タスクとは、生まれて実施されて終えられて捨てられる。そんな存在。たとえ賞味の実施期間は短くとも、タスクのライフサイクル全体を見れば、管理する当人も驚くくらいに長くなっていたなんてことはザラにあるのではないでしょうか。長い時間というものはいろいろなものを変え得る可能性を秘めています。ビジネスの風向きが変わることもあれば、生活環境が変わることもあるでしょう。そんな変化を経てもタスクだけは絶対に不変であるなんてことはもちろんありません。もしかしたらタスクの中身、つまりやることは不変だったとしても、タスク管理者のタスクに対するまなざしが変わっていたなんてこともあるでしょう。そんなときにおもうのです。「このタスク名、何か変じゃね」と。
タスク名を変える。行為としてはこんな簡単なことはありません。でも私はこれが苦手でした。なぜでしょうか。ひとつには、改名するにあたり経年したタスクと真剣に向き合い直す必要があり、メンタル負荷的にこれを避けたいという心理がはたらいていたのかもしれません。もう一つは、改名することで前のタスク名が完全に消されてしまい、タスクの時間的な変遷が隠れてしまうことを惜しんでいたフシがあるような気がします。タスクを作成した当初はこういう意図や動機があってこう名付けたが、事情や事態が変わってああいうタスク名になった、というような情報は個人的には軽視できないメタ情報だとおもいます。タスク内にメモすればいいわけですが、改名のワークフローとフォーマットは統一されていた方が自分好みなので下のようなコードを書きました。新しいタスク名を入力するとタスクが改名されると同時に一つ前のタスク名は日付情報とともにヒストリとして保存されます。
Elisp Code
(setq org-log-into-drawer t)
(defun my/org-change-heading ()
"CHange the heading of the entry at `point'.

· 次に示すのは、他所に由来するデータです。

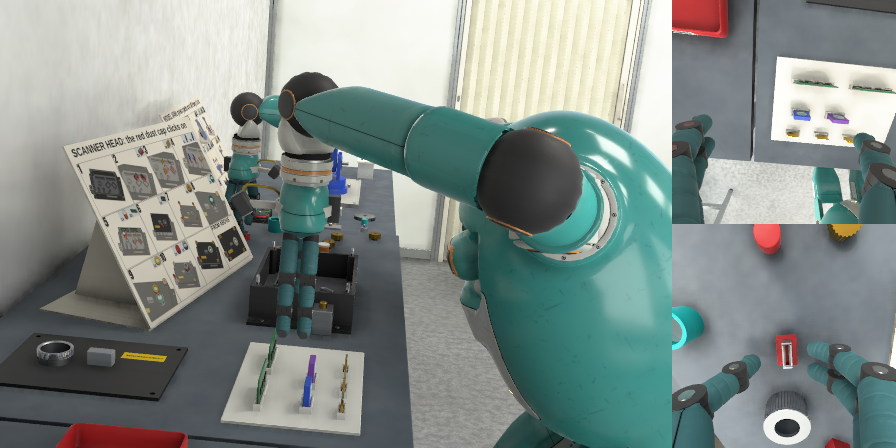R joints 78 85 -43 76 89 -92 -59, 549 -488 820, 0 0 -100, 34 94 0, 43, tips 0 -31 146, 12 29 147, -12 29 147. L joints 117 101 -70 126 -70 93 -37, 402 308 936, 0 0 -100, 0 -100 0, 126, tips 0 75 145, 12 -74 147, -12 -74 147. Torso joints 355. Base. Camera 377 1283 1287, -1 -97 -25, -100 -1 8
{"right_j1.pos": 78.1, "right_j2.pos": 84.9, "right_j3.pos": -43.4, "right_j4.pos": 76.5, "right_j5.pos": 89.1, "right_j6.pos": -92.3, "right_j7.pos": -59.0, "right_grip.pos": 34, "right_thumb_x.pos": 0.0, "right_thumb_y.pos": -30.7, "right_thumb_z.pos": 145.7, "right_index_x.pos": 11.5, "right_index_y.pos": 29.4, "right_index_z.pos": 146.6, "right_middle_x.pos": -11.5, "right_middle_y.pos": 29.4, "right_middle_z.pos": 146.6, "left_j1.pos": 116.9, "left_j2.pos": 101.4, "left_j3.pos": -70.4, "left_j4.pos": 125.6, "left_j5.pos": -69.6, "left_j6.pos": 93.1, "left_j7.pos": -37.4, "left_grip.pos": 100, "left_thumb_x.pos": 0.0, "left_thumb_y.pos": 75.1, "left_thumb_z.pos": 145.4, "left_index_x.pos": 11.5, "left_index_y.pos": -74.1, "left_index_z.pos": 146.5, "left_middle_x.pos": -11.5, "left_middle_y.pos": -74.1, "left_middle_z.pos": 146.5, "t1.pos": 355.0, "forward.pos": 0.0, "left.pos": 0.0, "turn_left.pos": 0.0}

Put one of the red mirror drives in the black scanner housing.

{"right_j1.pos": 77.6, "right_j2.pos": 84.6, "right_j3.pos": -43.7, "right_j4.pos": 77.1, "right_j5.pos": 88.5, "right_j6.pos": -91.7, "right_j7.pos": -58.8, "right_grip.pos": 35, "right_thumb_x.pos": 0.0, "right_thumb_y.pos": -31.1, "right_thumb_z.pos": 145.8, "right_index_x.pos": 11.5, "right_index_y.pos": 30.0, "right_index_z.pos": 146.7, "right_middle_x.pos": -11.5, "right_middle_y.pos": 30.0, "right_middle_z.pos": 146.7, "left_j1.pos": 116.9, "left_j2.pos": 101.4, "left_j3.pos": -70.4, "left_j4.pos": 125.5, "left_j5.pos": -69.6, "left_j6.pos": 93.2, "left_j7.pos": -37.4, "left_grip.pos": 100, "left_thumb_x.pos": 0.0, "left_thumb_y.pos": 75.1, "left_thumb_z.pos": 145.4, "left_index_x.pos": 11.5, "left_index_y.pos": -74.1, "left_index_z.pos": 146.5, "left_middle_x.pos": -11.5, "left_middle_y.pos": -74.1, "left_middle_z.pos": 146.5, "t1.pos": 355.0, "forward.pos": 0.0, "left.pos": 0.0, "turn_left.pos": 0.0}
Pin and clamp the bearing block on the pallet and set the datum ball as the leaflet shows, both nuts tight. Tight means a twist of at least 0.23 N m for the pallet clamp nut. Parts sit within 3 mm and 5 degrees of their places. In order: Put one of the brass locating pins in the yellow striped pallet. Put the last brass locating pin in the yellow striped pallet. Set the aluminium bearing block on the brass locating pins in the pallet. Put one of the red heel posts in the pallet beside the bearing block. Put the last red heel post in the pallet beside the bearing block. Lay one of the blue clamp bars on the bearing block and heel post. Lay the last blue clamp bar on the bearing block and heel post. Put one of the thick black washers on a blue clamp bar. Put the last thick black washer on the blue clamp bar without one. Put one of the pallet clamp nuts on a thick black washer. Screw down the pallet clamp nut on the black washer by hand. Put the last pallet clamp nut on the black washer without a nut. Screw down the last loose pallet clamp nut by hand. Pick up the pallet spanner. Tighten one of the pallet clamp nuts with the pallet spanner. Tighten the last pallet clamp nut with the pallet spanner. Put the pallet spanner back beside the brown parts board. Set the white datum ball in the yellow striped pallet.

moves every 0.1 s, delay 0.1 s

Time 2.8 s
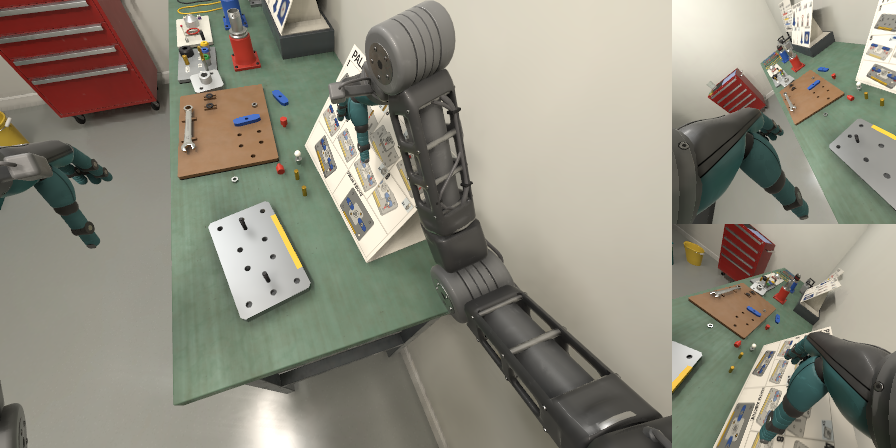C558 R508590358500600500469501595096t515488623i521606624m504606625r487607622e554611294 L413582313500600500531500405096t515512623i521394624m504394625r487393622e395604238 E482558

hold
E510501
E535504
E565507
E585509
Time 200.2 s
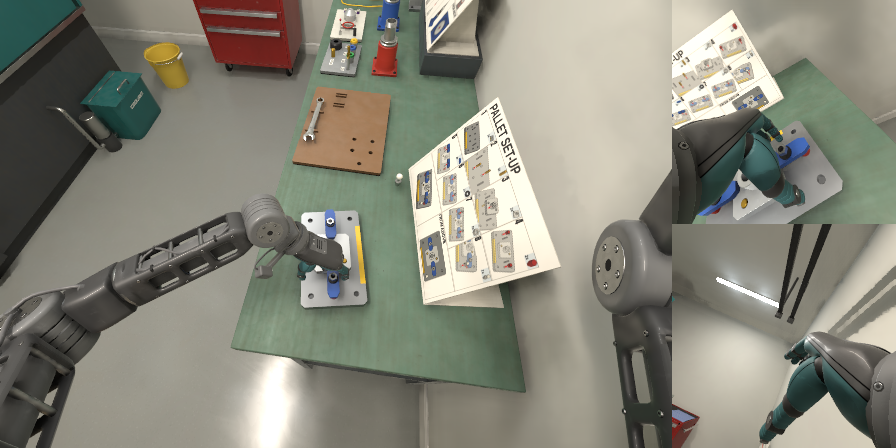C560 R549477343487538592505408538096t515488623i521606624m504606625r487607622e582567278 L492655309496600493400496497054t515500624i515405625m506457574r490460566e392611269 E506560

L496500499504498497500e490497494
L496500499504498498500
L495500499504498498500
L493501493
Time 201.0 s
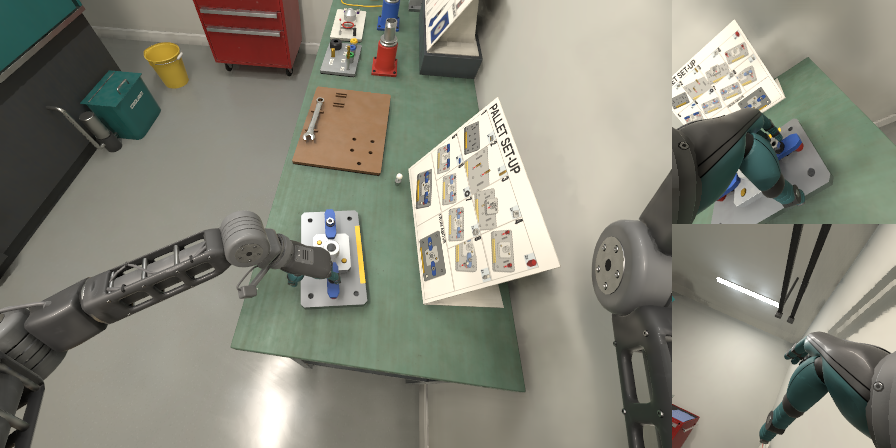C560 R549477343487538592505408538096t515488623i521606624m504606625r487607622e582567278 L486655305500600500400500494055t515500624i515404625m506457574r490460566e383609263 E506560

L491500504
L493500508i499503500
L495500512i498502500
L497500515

The previous name will be stored along with the execution date."
(interactive)
(let* ((old-heading (org-get-heading t t t t))

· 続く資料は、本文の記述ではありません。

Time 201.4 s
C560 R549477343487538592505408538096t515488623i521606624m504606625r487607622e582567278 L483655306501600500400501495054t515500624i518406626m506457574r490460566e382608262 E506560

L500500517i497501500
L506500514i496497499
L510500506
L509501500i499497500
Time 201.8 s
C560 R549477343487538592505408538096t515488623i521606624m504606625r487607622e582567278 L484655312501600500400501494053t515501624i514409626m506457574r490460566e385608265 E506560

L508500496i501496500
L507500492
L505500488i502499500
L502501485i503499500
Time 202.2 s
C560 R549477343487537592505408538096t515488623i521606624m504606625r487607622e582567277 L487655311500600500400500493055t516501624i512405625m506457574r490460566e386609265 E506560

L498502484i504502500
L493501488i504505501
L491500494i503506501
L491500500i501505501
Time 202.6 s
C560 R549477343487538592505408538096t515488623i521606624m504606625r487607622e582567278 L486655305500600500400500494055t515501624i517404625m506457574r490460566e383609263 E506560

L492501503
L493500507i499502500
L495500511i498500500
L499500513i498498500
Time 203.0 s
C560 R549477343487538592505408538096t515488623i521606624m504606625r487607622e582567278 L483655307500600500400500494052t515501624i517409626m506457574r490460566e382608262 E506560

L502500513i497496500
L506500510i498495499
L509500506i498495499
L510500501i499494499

(new-heading (read-string "Heading: " old-heading)))
(save-excursion
(org-back-to-heading t)
(replace-string old-heading new-heading nil
(line-beginning-position) (line-end-position))
(org-align-tags))
(org-add-log-setup 'state new-heading old-heading 'state)))
この機能を使うようになってからタスクの作成と改名が軽快におこなえるようになった気がします。「会議で提案されたアレをやっておく」のようなタスクが作成できるようになって、後で修正すせばいいからとタスク作成の心理的な負荷が軽減される一方で、修正後に残されたヒストリを見て「発生時にはアレと呼ばなければならないくらい、このタスクはあの時点では自分にとって新規性の高いものだったんだな」などと振り返ることができるのです。